The Norwegian appeal court referred a number of questions to the EFTA Court. Most importantly, the court asked whether the provisions of the relevant EU Procurement Directives meant that national rules on the award of damages must be set aside when considering breaches of national procurement law which implements EU procurement law, meaning damages should be assessed on the principles laid down in Francovich.

The EFTA Court decision

The question asked of the EFTA court is almost exactly the same question the Supreme Court dealt with in EnergySolutions, including references to the same EU Directives.

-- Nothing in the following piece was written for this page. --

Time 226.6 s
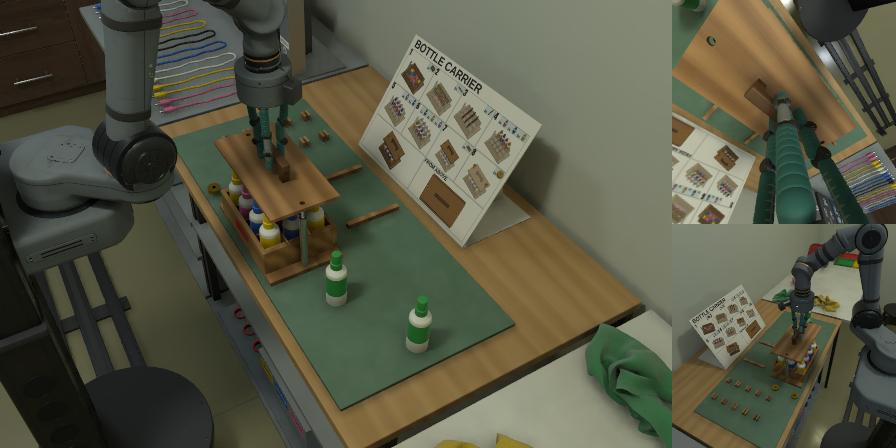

In a large part, the difference between the Supreme Court’s decision and the EFTA Court’s ruling comes about through different interpretations of the Remedies Directive and the CJEU’s decision in Combinatie Spijker. The Supreme Court took the decision in Spijker as meaning that the Francovich principles will apply to any claim for damages against a state (or state body) for breach of EU legislation – and in particular any breach by a contracting authority of laws implementing the Procurement Directives.

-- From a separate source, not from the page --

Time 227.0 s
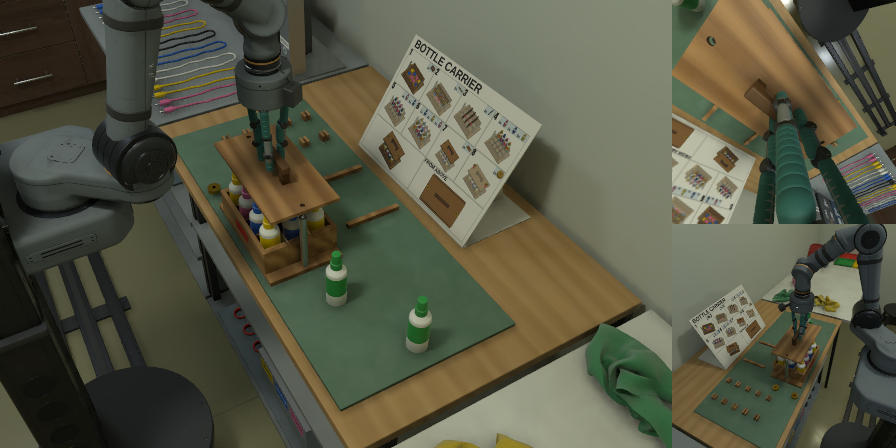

The EFTA court, by contrast, interpreted the Spijker case as meaning that the Francovich principle exists only where there is no specific EU legislation that deals with damages. Here, the Remedies Directive deals with damages for breaches of procurement law, and so in effect subsumes the Francovich conditions.

The EFTA court also justified its findings by distinguishing the nature of procurement challenges from the Francovich case. In Francovich, the damage arose because Italy failed to transpose EU/EEA law. Where the national legislature breaches EU law when transposing, it is “exercising an act of a public authority”. This is different, the EFTA court held, to a contracting authority breaching EU procurement law under that transposed legislation. In the latter instance, the authority is not carrying out “an act of public authority”, but merely aiming to enter into a commercial contract under an EU law derived framework.

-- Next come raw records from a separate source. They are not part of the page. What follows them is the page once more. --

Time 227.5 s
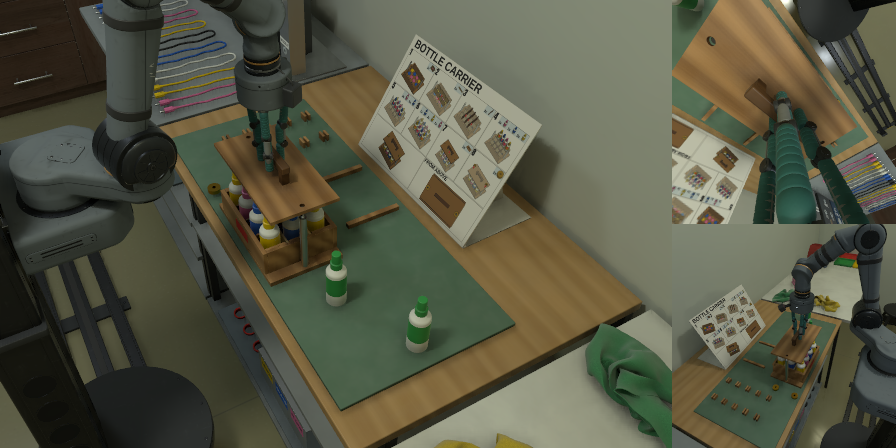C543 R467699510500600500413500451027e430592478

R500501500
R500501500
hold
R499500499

As such, the finding of the EFTA court was that the laws of the nation where the contract was awarded should determine whether damages should be awarded, without any other conditions (i.e. Francovich conditions) being imposed under general EU law.

Osborne Clarke comment

The contrasting decisions of the Supreme Court and the EFTA Court are not possible to reconcile – it must be that one is the correct interpretation of the Directives and case law.

The Supreme Court is not bound by the EFTA Court’s decision in the way it would be by a CJEU decision. That said, given the weight the CJEU gives EFTA Court rulings, it is reasonable to assume that any referral of the question to the CJEU by an English court may well result in a ruling contrary to that of the Supreme Court in Energy Solutions.

The position is further complicated by Brexit, after which it is unlikely (although not yet certain) that the UK courts will be bound by decisions of the CJEU (for more on this, see our note on the EU (Withdrawal) Bill). It is unknown at present what weight the UK courts will give to post-Brexit EFTA Court or CJEU decisions in interpreting legislation derived from EU law.

The next case in the UK that needs to address the question of the adequacy of damages as a remedy could well lead to a reference to the CJEU to determine whether the EFTA court decision should be followed. We do not yet have certainty about the transitional arrangements for references to the CJEU, though, so there may be a limited window of opportunity in UK public procurement law to have this important issue clarified.